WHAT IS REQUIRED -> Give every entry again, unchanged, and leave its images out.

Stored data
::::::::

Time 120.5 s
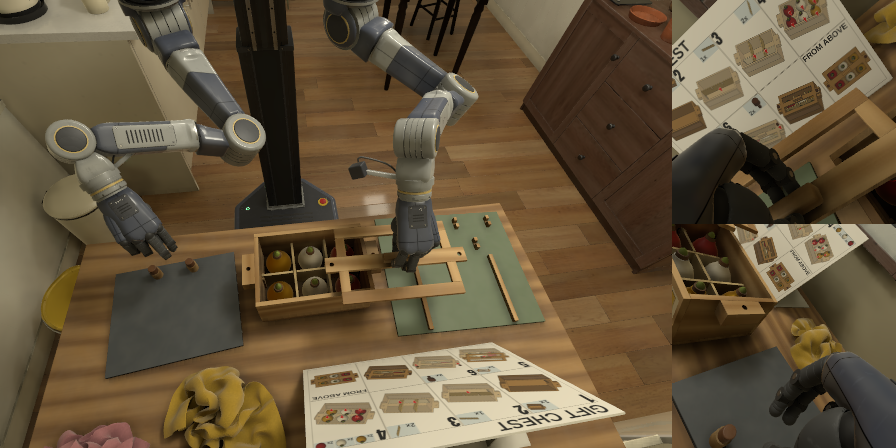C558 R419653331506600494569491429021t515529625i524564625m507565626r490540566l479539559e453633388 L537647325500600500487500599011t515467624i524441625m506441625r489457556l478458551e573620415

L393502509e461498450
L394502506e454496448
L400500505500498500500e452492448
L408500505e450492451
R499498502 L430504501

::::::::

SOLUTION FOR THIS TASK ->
Time 120.5 s
C558 R419653331506600494569491429021t515529625i524564625m507565626r490540566l479539559e453633388 L537647325500600500487500599011t515467624i524441625m506441625r489457556l478458551e573620415

L393502509e461498450
L394502506e454496448
L400500505500498500500e452492448
L408500505e450492451
R499498502 L430504501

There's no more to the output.